Человек нёс безмолвное и бездвижное женское тело на руках по умирающему городу. Он один верил, что женщина — жива. Мортусы, вломившись в дом, даже не взяли на себя труд увериться — как в этом, так и в обратном. Для них в доме, пропитанном чёрной смертью, всё было кончено. Старший — хриплым, простуженным голосом — зачитал распоряжение городского совета: «Мёртвое тело следует без промедления предать земле. Делать это надлежит не иначе, как в закрытом деревянном гробу, выкопав прежде яму от двух локтей в глубину. Крышка гроба должна быть заколочена гвоздями, дабы тлетворный дух не вырвался вон. Дозволяется покрыть гроб погребальным покровом, либо плащом, либо куском сукна. Иных почестей, как то: колокольного звона, плача и возлияний, — покойным не оказывать. Если не будет сделано по сему, с горожанина, унаследовавшего имущество покойного, взыщется в казну пятьдесят пенсов штрафа. А если наследника не окажется, — таковое взыскание будет произведено с ближайшего родственника по отцу».

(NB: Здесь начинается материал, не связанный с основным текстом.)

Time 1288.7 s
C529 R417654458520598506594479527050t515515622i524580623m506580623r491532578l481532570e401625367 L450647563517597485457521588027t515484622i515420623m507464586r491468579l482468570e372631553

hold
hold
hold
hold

Человек взмолился горячей молитвой. Что стоит немного обождать — не до утра, так хоть до заката. Если смерть придёт в дом, — разве он посмеет противиться ей? Он сам обмоет, обрядит и предаст тело жены земле. Всего-то и надо — дождаться, пока еле слышные толчки сердца утихнут навек. Позволительно ли христианину хоронить живую душу заживо, даже если разум, сопровождавший её прежде, уже мёртв? Но мортусы не внимали мольбам. Да им и не пристало этого: работы для них с каждым днём только прибывало, а промедление ускоряло и без того быструю поступь чёрной смерти. Старший, впрочем, сжалился над человеком и предложил тому отнести изъязвлённое тело в лазарет — дабы многоопытный доктор подтвердил смерть женщины.